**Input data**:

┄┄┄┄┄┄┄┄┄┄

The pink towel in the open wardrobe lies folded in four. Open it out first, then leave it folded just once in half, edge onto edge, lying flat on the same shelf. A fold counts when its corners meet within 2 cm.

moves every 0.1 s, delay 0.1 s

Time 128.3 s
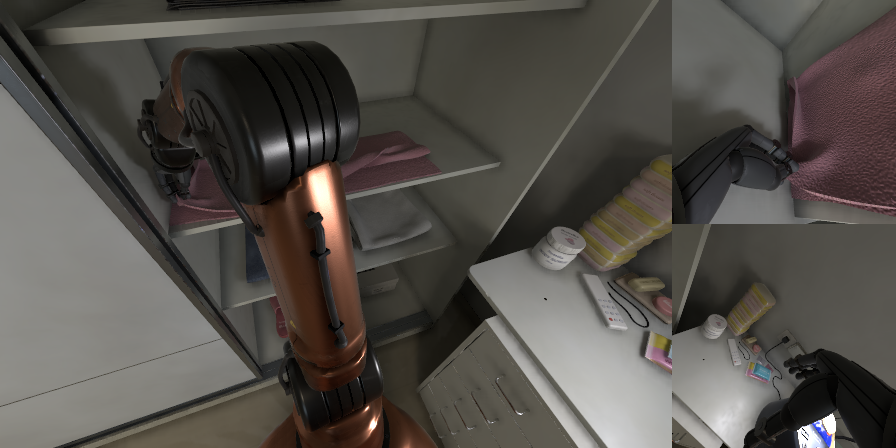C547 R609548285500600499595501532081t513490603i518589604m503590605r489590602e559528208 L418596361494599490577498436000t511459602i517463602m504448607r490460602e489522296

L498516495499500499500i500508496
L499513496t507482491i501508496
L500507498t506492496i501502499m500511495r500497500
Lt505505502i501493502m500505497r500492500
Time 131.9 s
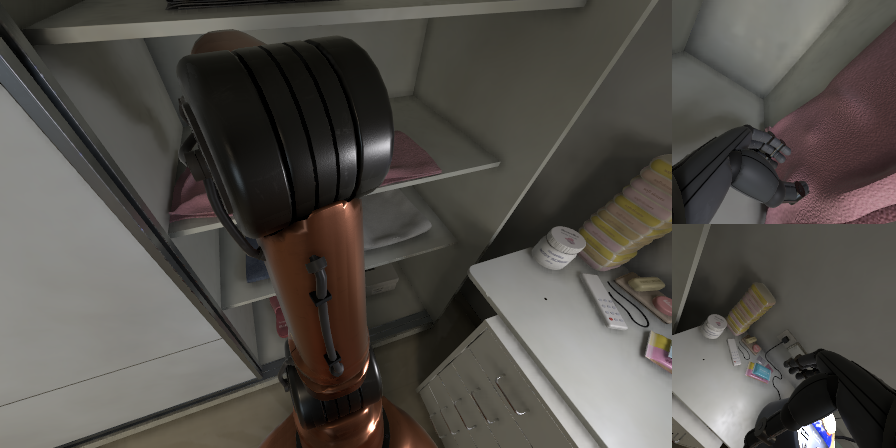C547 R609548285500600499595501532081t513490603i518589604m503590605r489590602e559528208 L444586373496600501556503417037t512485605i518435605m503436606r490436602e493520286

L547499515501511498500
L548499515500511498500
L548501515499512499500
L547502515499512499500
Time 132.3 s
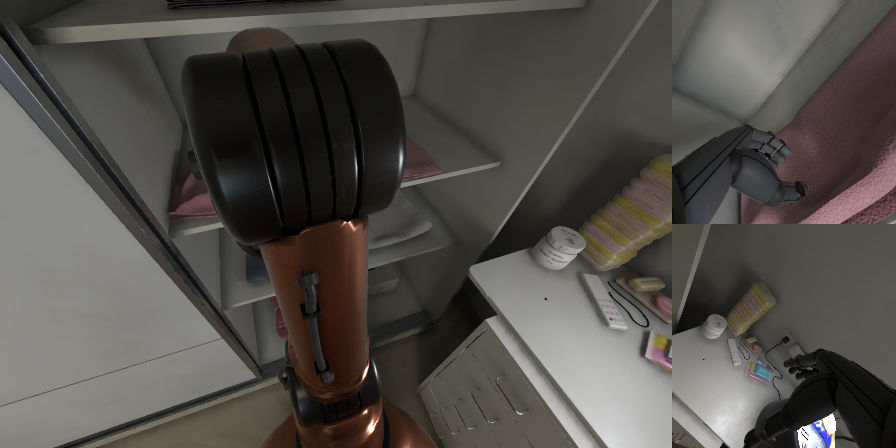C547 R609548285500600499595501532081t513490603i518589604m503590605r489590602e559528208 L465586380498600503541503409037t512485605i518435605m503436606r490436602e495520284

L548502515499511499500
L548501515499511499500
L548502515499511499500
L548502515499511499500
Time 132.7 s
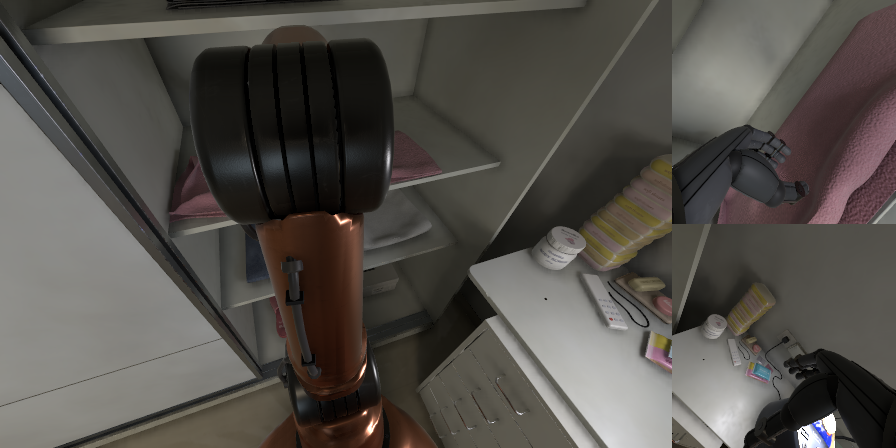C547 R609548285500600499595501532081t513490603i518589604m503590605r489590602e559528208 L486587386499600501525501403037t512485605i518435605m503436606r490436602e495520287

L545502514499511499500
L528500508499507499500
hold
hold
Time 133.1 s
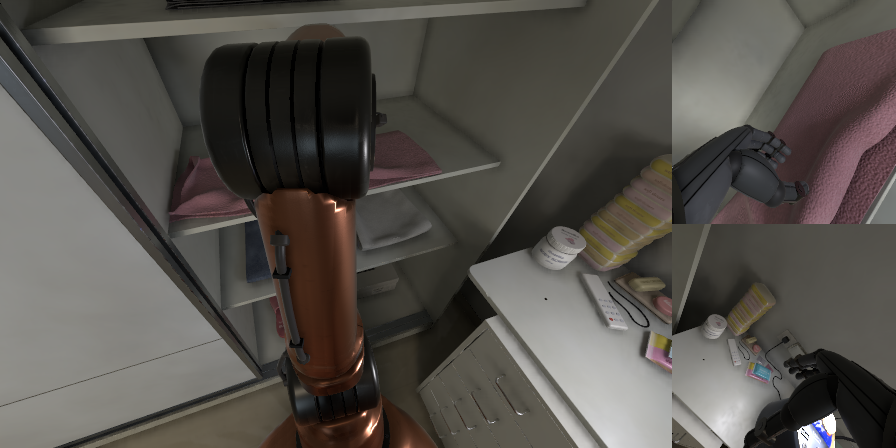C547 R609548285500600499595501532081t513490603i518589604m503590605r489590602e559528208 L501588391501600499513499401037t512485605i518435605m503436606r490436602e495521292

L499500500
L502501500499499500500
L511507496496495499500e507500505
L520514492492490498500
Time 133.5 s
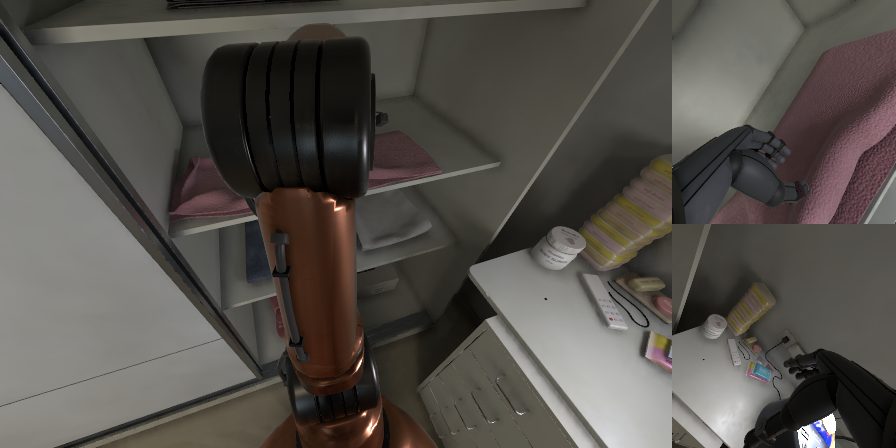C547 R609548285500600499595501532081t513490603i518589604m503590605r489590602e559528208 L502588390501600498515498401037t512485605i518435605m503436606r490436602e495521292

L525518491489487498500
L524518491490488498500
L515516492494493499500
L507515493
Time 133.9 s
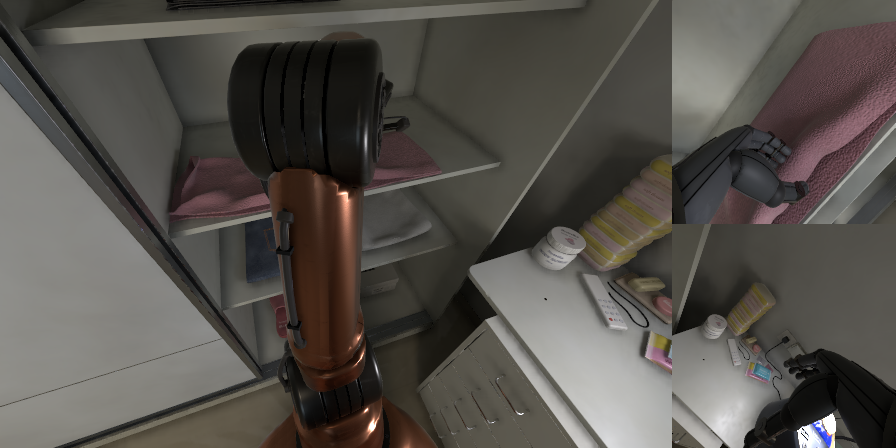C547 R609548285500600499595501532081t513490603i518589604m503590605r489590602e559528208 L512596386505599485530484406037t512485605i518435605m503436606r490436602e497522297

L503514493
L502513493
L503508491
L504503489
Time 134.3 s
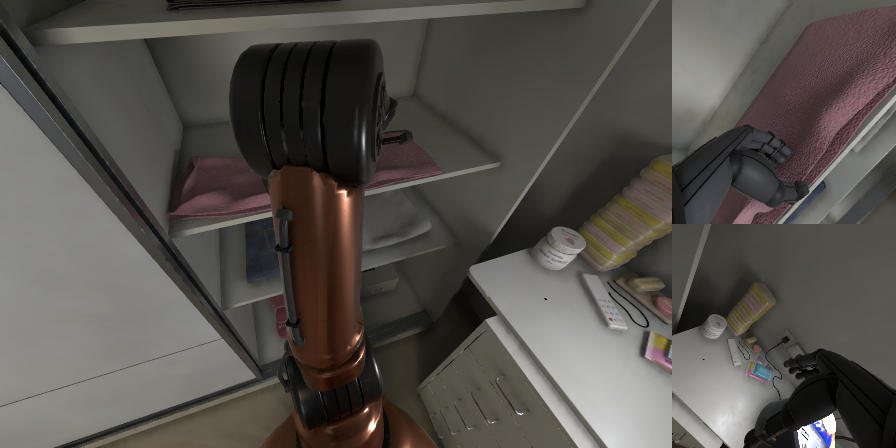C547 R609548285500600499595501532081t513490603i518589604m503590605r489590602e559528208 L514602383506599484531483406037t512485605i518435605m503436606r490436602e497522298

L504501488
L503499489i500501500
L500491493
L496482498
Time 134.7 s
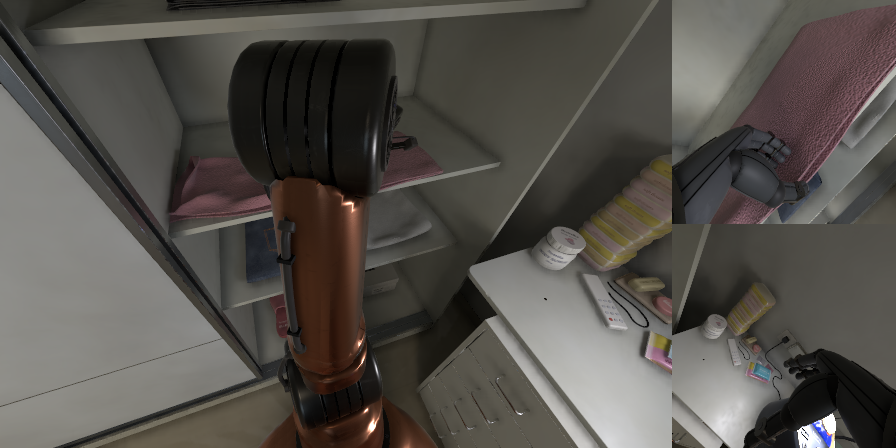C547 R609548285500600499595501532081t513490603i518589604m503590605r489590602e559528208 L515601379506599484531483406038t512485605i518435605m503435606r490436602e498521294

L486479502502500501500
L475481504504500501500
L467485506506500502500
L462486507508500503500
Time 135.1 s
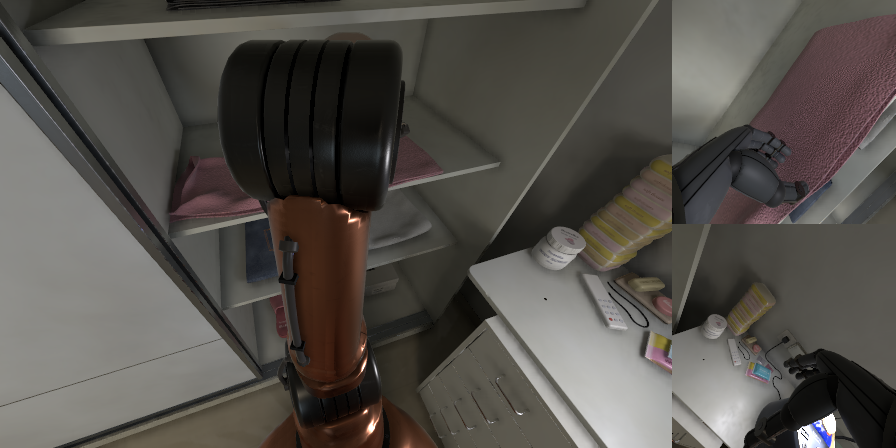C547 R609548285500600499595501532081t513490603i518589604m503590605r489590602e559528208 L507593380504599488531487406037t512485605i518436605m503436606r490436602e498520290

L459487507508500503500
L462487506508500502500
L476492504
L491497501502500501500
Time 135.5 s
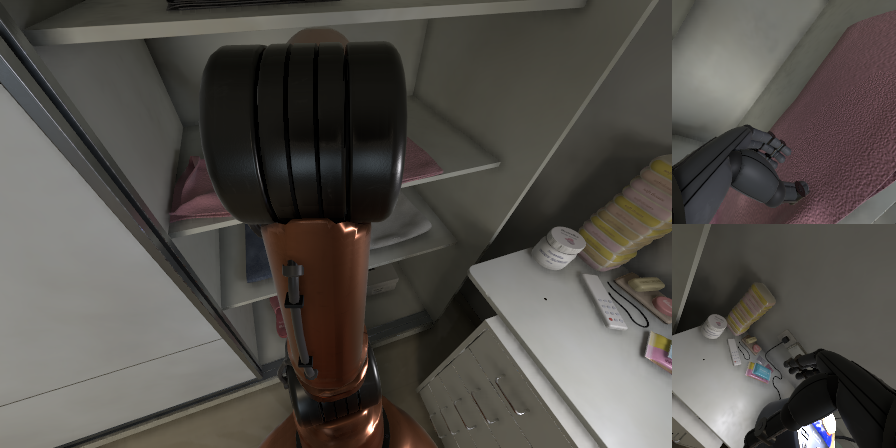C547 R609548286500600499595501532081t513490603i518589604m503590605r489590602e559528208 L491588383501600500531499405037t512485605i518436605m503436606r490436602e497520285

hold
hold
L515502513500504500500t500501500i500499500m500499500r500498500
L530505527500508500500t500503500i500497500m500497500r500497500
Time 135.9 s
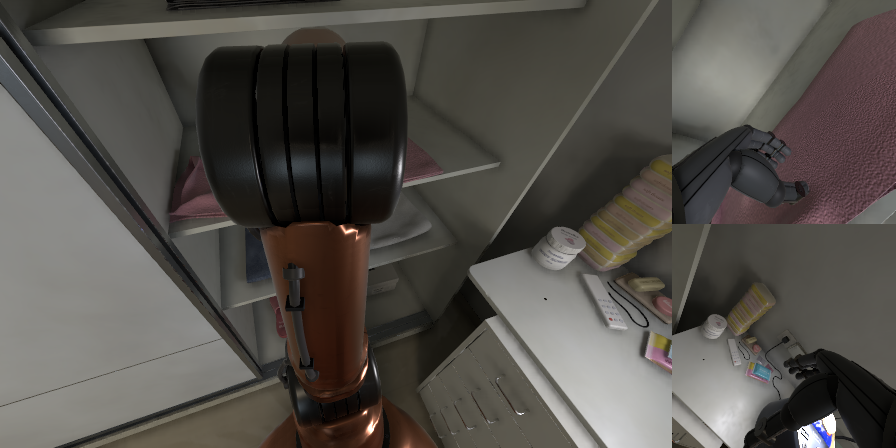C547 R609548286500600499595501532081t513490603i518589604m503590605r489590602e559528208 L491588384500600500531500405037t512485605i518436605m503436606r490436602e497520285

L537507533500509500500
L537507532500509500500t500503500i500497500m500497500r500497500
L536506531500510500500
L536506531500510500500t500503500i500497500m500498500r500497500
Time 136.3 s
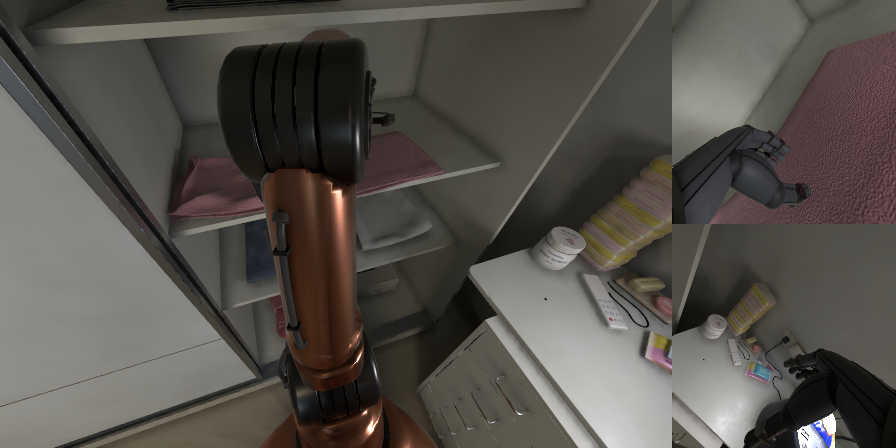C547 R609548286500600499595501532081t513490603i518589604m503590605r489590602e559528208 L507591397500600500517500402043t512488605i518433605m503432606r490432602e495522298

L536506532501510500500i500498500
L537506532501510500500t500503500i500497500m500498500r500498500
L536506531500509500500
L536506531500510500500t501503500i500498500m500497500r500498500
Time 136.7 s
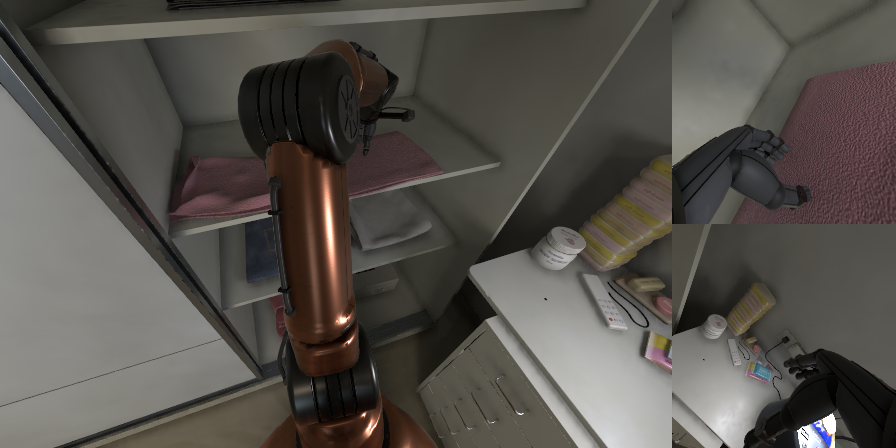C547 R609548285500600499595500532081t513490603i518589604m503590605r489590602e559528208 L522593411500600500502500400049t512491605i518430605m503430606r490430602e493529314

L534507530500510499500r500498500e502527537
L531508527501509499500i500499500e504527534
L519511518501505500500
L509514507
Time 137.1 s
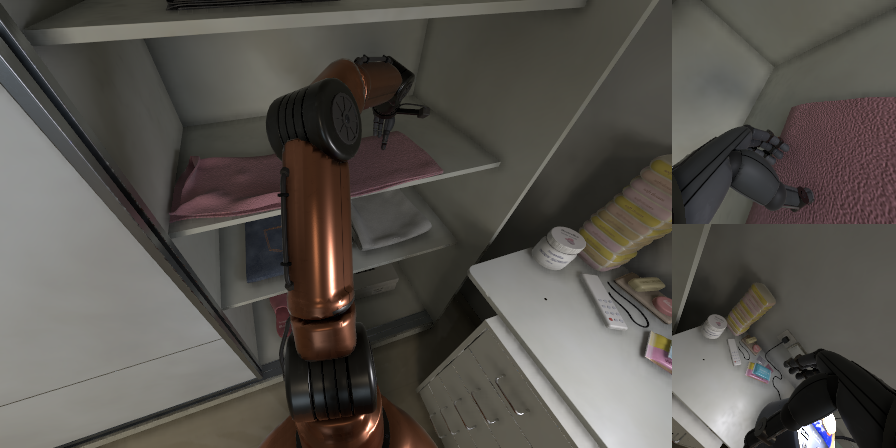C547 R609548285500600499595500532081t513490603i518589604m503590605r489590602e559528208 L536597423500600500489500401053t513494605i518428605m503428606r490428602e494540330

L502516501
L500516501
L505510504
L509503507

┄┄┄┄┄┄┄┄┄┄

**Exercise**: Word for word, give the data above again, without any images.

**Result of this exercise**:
The pink towel in the open wardrobe lies folded in four. Open it out first, then leave it folded just once in half, edge onto edge, lying flat on the same shelf. A fold counts when its corners meet within 2 cm.

moves every 0.1 s, delay 0.1 s

Time 128.3 s
C547 R609548285500600499595501532081t513490603i518589604m503590605r489590602e559528208 L418596361494599490577498436000t511459602i517463602m504448607r490460602e489522296

L498516495499500499500i500508496
L499513496t507482491i501508496
L500507498t506492496i501502499m500511495r500497500
Lt505505502i501493502m500505497r500492500
Time 131.9 s
C547 R609548285500600499595501532081t513490603i518589604m503590605r489590602e559528208 L444586373496600501556503417037t512485605i518435605m503436606r490436602e493520286

L547499515501511498500
L548499515500511498500
L548501515499512499500
L547502515499512499500
Time 132.3 s
C547 R609548285500600499595501532081t513490603i518589604m503590605r489590602e559528208 L465586380498600503541503409037t512485605i518435605m503436606r490436602e495520284

L548502515499511499500
L548501515499511499500
L548502515499511499500
L548502515499511499500
Time 132.7 s
C547 R609548285500600499595501532081t513490603i518589604m503590605r489590602e559528208 L486587386499600501525501403037t512485605i518435605m503436606r490436602e495520287

L545502514499511499500
L528500508499507499500
hold
hold
Time 133.1 s
C547 R609548285500600499595501532081t513490603i518589604m503590605r489590602e559528208 L501588391501600499513499401037t512485605i518435605m503436606r490436602e495521292

L499500500
L502501500499499500500
L511507496496495499500e507500505
L520514492492490498500
Time 133.5 s
C547 R609548285500600499595501532081t513490603i518589604m503590605r489590602e559528208 L502588390501600498515498401037t512485605i518435605m503436606r490436602e495521292

L525518491489487498500
L524518491490488498500
L515516492494493499500
L507515493
Time 133.9 s
C547 R609548285500600499595501532081t513490603i518589604m503590605r489590602e559528208 L512596386505599485530484406037t512485605i518435605m503436606r490436602e497522297

L503514493
L502513493
L503508491
L504503489
Time 134.3 s
C547 R609548285500600499595501532081t513490603i518589604m503590605r489590602e559528208 L514602383506599484531483406037t512485605i518435605m503436606r490436602e497522298

L504501488
L503499489i500501500
L500491493
L496482498
Time 134.7 s
C547 R609548285500600499595501532081t513490603i518589604m503590605r489590602e559528208 L515601379506599484531483406038t512485605i518435605m503435606r490436602e498521294

L486479502502500501500
L475481504504500501500
L467485506506500502500
L462486507508500503500
Time 135.1 s
C547 R609548285500600499595501532081t513490603i518589604m503590605r489590602e559528208 L507593380504599488531487406037t512485605i518436605m503436606r490436602e498520290

L459487507508500503500
L462487506508500502500
L476492504
L491497501502500501500
Time 135.5 s
C547 R609548286500600499595501532081t513490603i518589604m503590605r489590602e559528208 L491588383501600500531499405037t512485605i518436605m503436606r490436602e497520285

hold
hold
L515502513500504500500t500501500i500499500m500499500r500498500
L530505527500508500500t500503500i500497500m500497500r500497500
Time 135.9 s
C547 R609548286500600499595501532081t513490603i518589604m503590605r489590602e559528208 L491588384500600500531500405037t512485605i518436605m503436606r490436602e497520285

L537507533500509500500
L537507532500509500500t500503500i500497500m500497500r500497500
L536506531500510500500
L536506531500510500500t500503500i500497500m500498500r500497500
Time 136.3 s
C547 R609548286500600499595501532081t513490603i518589604m503590605r489590602e559528208 L507591397500600500517500402043t512488605i518433605m503432606r490432602e495522298

L536506532501510500500i500498500
L537506532501510500500t500503500i500497500m500498500r500498500
L536506531500509500500
L536506531500510500500t501503500i500498500m500497500r500498500
Time 136.7 s
C547 R609548285500600499595500532081t513490603i518589604m503590605r489590602e559528208 L522593411500600500502500400049t512491605i518430605m503430606r490430602e493529314

L534507530500510499500r500498500e502527537
L531508527501509499500i500499500e504527534
L519511518501505500500
L509514507
Time 137.1 s
C547 R609548285500600499595500532081t513490603i518589604m503590605r489590602e559528208 L536597423500600500489500401053t513494605i518428605m503428606r490428602e494540330

L502516501
L500516501
L505510504
L509503507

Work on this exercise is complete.